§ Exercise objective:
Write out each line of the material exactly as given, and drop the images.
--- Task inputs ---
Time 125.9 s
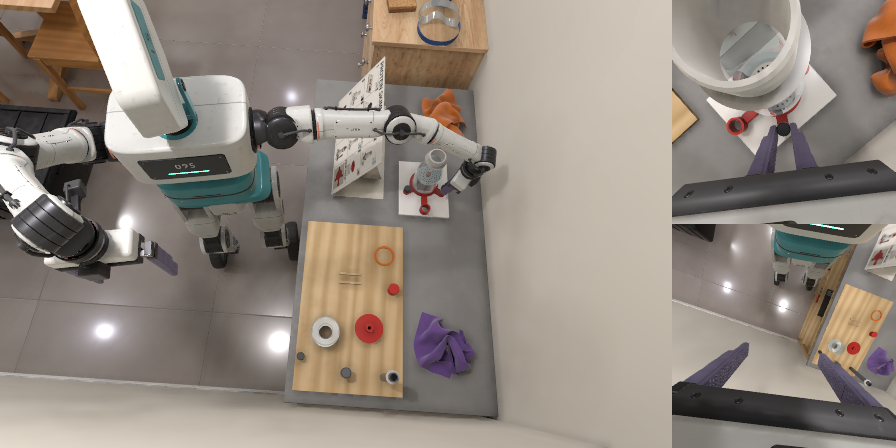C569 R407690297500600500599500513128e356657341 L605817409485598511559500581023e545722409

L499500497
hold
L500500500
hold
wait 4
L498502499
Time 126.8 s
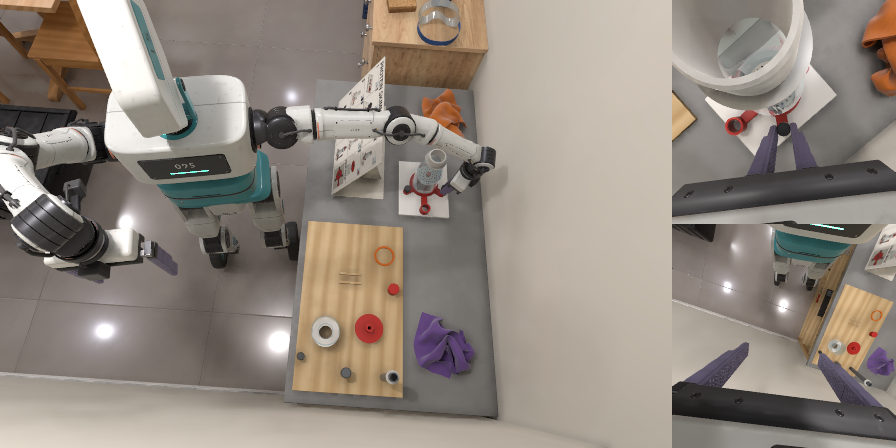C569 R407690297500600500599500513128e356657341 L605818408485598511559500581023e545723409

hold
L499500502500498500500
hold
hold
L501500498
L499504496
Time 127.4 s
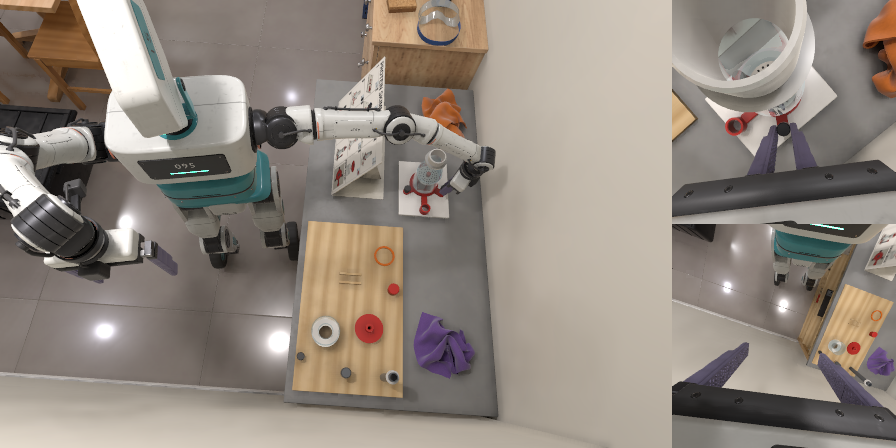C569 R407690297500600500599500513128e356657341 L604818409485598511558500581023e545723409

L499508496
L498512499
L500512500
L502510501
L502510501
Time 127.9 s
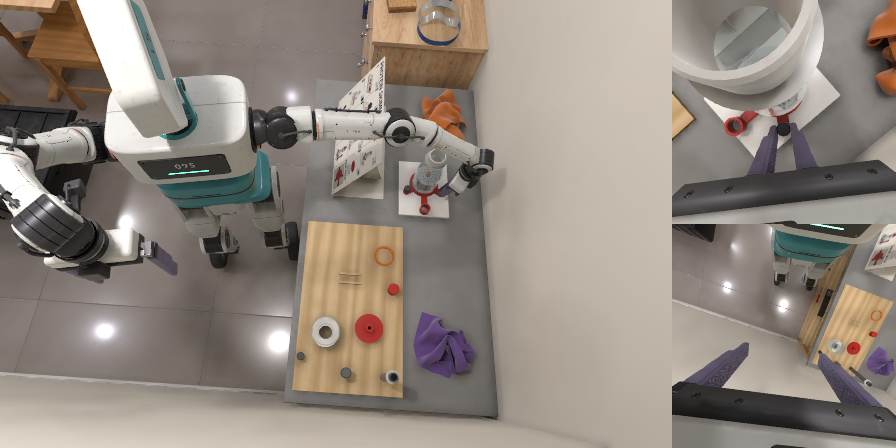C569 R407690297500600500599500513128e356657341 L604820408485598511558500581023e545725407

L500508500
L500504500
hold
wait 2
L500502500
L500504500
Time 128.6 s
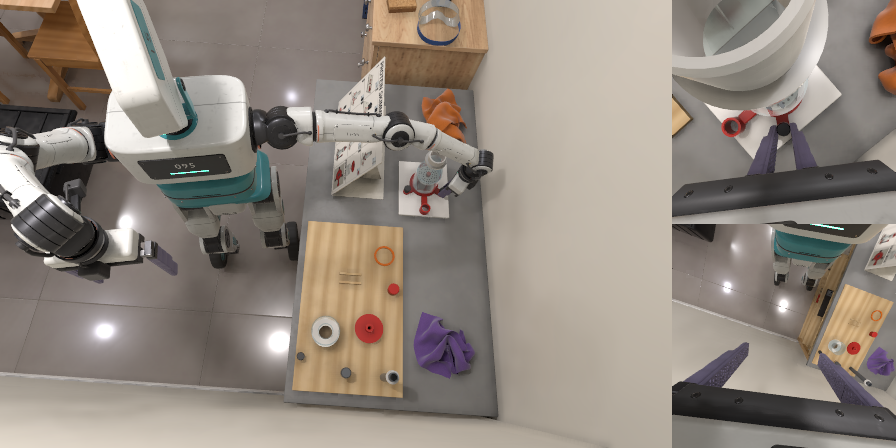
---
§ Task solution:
Time 125.9 s
C569 R407690297500600500599500513128e356657341 L605817409485598511559500581023e545722409

L499500497
hold
L500500500
hold
wait 4
L498502499
Time 126.8 s
C569 R407690297500600500599500513128e356657341 L605818408485598511559500581023e545723409

hold
L499500502500498500500
hold
hold
L501500498
L499504496
Time 127.4 s
C569 R407690297500600500599500513128e356657341 L604818409485598511558500581023e545723409

L499508496
L498512499
L500512500
L502510501
L502510501
Time 127.9 s
C569 R407690297500600500599500513128e356657341 L604820408485598511558500581023e545725407

L500508500
L500504500
hold
wait 2
L500502500
L500504500
Time 128.6 s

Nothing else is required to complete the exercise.